During his tenure, Tucker practiced law, successfully enrolled in the cable television business, expanding from Arkansas to other parts of the United States.
He was elected lieutenant governor in 1990. When Clinton began the presidential election the following year, he was reluctantly forced to transfer power to his old rival. After Clinton was elected in 1992 and resigned as governor, Tucker became his successor. He was elected to a full term in 1994, but resigned two years later.
At the end of 1996 he had a liver transplant. Two years later, Starr chased him again, and Tucker pleaded guilty to tax fraud “to avoid going to prison.”
“The Department of Justice and the IRS ultimately admitted Starr accused him of violating Tucker in a section of federal bankruptcy law that didn't exist even at the time of cable television trading in the 1980s,” Dumas said. I added. “The government ultimately concluded that it might be owing Tucker's money, but how unidentified it was. It sent him and his wife a check of $1.44.
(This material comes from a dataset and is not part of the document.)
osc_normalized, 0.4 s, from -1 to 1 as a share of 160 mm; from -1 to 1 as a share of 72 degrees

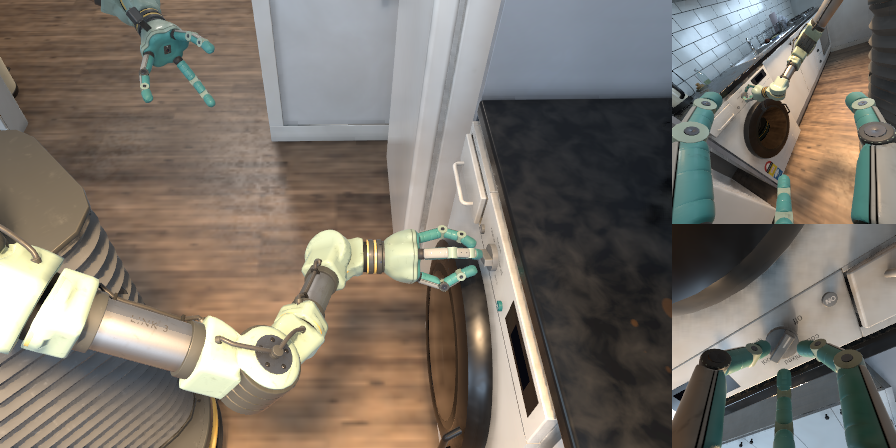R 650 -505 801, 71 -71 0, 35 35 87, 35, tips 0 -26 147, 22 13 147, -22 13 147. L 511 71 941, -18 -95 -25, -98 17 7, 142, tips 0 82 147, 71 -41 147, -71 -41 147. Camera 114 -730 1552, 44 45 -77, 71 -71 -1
In addition to his daughter Anna, Mr. Tucker was survived by his wife Betty Allen (Alworth) Tucker. another daughter, Sarah Allen Tucker; son-in-law, Lance Alworth Jr.; stepdaughter, Kelly Driscoll; sister, Carol Tucker Foreman; Nine grandchildren. and one great grandson.
Tucker once recalled in an interview that Starr's prosecutors put him in order to reach Clinton.
“What they wanted me to do was to remember the conversation I had between Bill Clinton and David Hale. It wasn't like that. But they got Bill Clinton. I was trying to ensure that it could be done. That was the purpose of those prosecutions and I was of no use to them.
Steve Burns contributed a report from Little Rock.